Selasa, 22 April 2014

LFX, PENGEMBANGAN PESAWAT TEMPUR INDONESIA YANG TERTUNDA



 

Jihad-Defence-Indonesia - Jakarta Dalam menjaga kedaulatan Indonesia, kebutuhan alat utama sistem persenjataan (alutsista) sangat dibutuhkan dan penting. Pemerintah Indonesia saat ini mulai gencar membangun alutsista dalam negeri, salah satunya program pengembangan pesawat tempur KFX/IFX bersama Korea Selatan.

Ternyata, selain program KFX/IFX, Lembaga Penerbangan dan Antariksa Nasional (Lapan) juga sudah melakukan penelitian pesawat tempur supersonik yang disebut Lapan Fighter Experiment (LFX). Peneliti Utama LFX, Sulistyo Atmadi mengatakan, penelitiannya melalui program riset Peningkatan Kemampuan Peneliti dan Perekayasa (PKPP) Kemenristek ini untuk mendukung kemandirian pesawat tempur maupun project KFX/IFX.

Dulunya kita kan diundang Kemenhan membicarakan tentang program KFX/IFX. Tapi kan kita belum terlibat (dalam program KFX/IFX) waktu itu karena Pustekbang Lapan itu baru terbentuk 2011. Kemudian kita mengajukan riset itu melalui PKPP Program peningkatan pendidikan perekayasa lalu kita melakukan riset semacam konfigurasi awal untuk pesawat tempur,” ucap Sulistyo saat dihubungi Liputan6.com, Jakarta Senin 21 April 2014.

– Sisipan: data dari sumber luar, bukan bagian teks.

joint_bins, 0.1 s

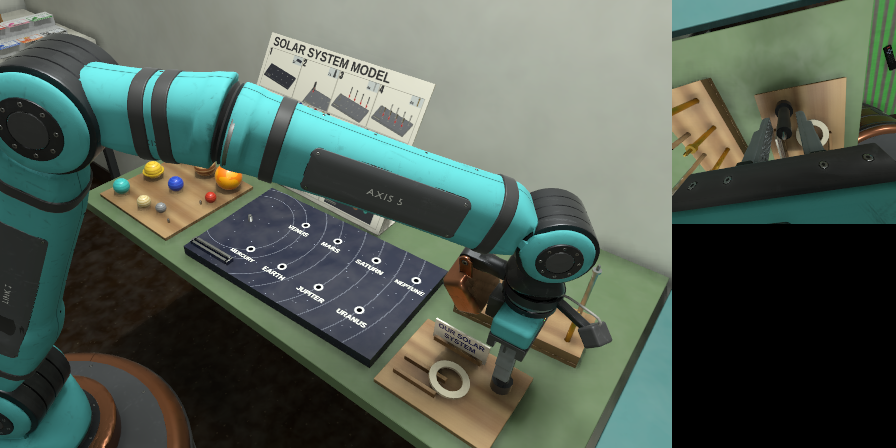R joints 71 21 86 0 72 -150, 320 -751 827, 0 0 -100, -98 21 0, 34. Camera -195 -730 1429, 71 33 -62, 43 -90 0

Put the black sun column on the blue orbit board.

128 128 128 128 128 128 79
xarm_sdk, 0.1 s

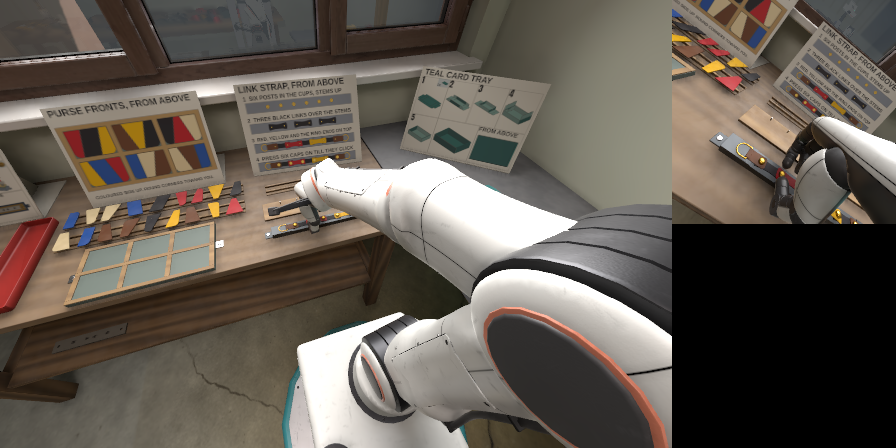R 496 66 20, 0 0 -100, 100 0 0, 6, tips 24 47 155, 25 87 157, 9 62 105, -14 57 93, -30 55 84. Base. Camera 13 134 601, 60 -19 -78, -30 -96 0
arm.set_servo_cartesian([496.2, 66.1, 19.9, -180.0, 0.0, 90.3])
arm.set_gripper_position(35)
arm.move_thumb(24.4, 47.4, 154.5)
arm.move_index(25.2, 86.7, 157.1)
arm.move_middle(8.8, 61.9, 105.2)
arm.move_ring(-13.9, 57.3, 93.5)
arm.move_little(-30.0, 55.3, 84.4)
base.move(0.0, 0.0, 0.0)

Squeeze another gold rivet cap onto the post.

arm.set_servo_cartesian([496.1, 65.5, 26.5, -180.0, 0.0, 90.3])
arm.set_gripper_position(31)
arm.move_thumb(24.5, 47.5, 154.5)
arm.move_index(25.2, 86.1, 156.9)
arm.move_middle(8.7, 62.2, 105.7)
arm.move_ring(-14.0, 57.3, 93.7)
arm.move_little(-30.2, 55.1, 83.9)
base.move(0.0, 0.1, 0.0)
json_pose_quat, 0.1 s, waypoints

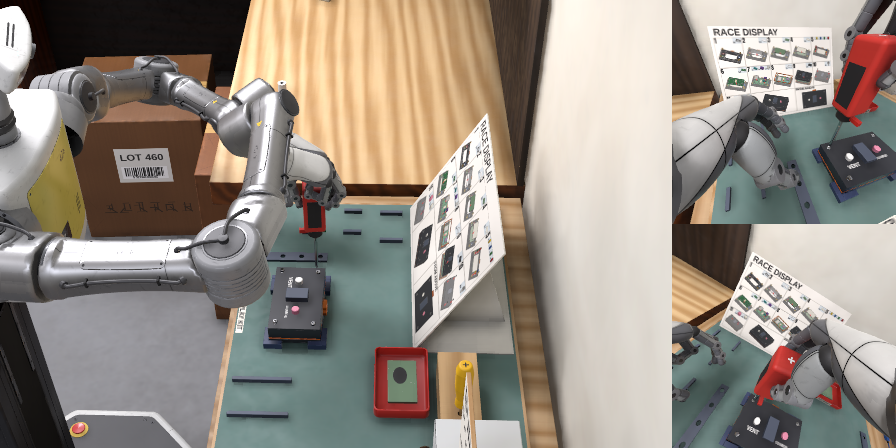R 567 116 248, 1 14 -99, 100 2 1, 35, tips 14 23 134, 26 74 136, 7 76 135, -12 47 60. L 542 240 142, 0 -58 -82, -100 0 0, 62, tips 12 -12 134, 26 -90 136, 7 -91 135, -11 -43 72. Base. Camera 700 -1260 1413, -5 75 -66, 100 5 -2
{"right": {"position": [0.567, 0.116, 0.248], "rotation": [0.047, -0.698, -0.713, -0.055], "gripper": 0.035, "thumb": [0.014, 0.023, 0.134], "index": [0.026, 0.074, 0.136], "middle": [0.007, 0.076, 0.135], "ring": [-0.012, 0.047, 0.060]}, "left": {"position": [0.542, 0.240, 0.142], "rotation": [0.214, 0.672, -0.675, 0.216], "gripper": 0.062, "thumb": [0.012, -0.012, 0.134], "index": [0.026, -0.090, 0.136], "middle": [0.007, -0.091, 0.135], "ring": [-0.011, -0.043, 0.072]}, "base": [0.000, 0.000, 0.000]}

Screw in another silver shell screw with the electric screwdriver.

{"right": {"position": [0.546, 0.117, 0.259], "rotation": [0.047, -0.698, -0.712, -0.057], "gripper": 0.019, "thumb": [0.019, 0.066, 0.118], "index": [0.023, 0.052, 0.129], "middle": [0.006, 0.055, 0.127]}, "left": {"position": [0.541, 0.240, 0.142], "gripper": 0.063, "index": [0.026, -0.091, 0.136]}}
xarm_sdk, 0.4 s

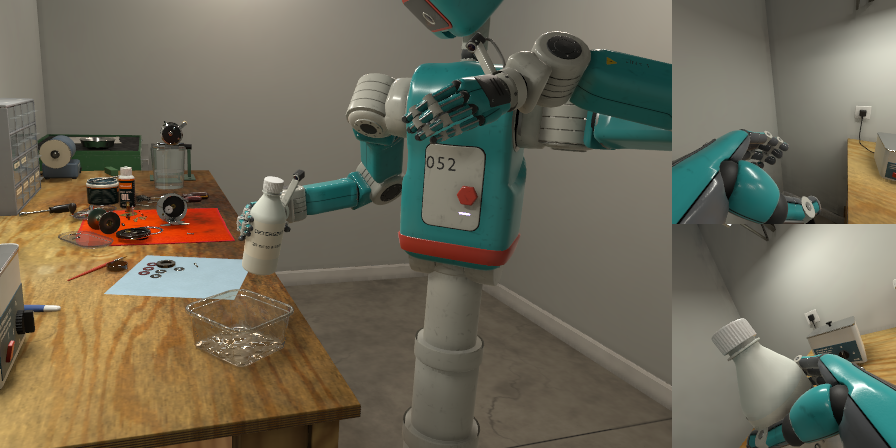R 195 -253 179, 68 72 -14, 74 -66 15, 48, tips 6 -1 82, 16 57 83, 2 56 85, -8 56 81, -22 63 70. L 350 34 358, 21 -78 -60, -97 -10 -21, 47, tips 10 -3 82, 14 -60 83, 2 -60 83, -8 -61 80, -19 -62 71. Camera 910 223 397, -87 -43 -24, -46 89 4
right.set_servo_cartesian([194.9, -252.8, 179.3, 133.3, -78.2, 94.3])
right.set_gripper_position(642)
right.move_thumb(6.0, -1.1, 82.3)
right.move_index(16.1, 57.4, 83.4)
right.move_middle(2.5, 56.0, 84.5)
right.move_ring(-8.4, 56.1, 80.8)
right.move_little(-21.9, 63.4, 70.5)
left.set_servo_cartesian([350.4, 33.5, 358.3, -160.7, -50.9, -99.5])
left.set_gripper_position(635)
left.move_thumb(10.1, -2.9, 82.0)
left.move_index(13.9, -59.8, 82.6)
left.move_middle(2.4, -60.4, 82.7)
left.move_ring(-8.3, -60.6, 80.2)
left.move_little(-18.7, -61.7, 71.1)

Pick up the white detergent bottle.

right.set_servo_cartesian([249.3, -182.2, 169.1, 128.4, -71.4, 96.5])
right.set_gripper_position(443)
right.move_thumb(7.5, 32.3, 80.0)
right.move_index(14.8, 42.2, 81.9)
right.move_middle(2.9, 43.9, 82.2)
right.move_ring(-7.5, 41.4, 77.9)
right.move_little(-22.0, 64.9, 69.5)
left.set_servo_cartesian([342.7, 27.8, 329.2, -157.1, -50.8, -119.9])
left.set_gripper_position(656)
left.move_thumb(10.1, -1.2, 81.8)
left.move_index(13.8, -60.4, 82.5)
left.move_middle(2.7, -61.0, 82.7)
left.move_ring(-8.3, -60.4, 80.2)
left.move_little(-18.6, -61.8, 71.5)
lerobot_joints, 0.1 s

LFX sendiri memiliki konsep sebagai pesawat latih-lanjut generasi ke 5, dan dengan kemampuan multi-misi dan dirancang agar bisa sesuai dengan kondisi geografis Indonesia. Sulistyo menambahkan, meski dengan anggaran yang sedikit, ia bersama beberapa teman sesama penelitinya sudah berhasil membuat konsep LFX kecepatan supersonik.

PKPP itu cuma Rp 250 juta, itu untuk penelitian 5 peneliti untuk satu tahun. Rp 250 juta itu untuk honor penelitinya, pembuatan modelnya, dan sebagainya. Itu dikelola Kemenristek, setiap PKPP itu dijatah Rp 50 juta untuk setiap peneliti. Tapi kita sudah di tahap conceptual design, kita sudah merancang bentuk luarnya dan kita uji dengan terowongan angin dan simulasi CFD,” imbuhnya.

Project LFX sudah dilakukan sejak tahun 2012, namun sayangnya program ini tidak berlanjut karena masalah anggaran. Selain itu, hampir seluruh tim Pustekbang Lapan sedang mengembangkan pesawat sipil N-219 bersama PT Dirgantara Indonesia.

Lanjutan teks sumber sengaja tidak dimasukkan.